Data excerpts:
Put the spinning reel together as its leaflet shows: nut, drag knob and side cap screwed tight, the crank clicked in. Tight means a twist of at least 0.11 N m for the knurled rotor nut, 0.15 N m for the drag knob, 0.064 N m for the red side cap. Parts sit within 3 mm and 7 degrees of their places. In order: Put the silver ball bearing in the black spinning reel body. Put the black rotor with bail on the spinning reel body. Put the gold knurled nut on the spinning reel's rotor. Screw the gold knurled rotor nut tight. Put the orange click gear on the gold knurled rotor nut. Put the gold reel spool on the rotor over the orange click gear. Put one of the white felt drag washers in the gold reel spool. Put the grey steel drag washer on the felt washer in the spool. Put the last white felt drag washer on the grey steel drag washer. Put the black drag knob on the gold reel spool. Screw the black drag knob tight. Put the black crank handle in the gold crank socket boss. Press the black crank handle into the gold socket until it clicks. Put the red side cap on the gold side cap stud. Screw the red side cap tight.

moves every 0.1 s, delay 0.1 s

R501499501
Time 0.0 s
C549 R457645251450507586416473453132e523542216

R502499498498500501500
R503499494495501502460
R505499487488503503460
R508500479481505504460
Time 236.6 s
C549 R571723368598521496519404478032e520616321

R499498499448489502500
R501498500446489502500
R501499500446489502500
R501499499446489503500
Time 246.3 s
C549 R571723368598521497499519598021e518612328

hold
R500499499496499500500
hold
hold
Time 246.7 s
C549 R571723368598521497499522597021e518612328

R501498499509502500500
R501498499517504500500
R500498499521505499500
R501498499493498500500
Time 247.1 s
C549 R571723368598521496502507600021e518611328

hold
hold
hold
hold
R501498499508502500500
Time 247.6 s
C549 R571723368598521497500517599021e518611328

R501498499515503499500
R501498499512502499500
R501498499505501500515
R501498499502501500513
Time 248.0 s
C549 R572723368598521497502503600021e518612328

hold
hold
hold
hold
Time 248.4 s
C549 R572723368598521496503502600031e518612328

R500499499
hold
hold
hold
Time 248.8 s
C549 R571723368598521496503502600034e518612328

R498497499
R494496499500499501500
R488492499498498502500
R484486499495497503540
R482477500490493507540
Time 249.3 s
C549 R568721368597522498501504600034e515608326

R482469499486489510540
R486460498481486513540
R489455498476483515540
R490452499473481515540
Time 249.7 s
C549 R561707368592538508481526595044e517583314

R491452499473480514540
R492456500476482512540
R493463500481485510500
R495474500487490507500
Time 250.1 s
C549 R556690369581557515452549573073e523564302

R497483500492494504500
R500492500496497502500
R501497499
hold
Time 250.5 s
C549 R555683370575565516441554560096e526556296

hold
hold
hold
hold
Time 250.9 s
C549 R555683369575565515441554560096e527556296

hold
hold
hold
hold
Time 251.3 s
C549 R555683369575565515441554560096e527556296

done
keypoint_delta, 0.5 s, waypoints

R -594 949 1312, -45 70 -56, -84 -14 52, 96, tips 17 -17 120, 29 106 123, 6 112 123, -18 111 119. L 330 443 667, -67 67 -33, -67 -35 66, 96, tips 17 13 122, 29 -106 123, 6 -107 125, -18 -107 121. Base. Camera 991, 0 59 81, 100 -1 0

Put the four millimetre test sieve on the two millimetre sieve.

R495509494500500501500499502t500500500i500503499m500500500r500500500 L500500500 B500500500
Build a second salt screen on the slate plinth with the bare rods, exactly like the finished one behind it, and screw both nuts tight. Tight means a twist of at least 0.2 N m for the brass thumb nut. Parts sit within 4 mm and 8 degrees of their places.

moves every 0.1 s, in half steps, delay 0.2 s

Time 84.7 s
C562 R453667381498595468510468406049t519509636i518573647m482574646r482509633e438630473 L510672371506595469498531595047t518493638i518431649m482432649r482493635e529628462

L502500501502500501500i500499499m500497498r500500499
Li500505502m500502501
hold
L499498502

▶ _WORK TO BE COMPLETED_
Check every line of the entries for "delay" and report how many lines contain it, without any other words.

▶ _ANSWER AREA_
2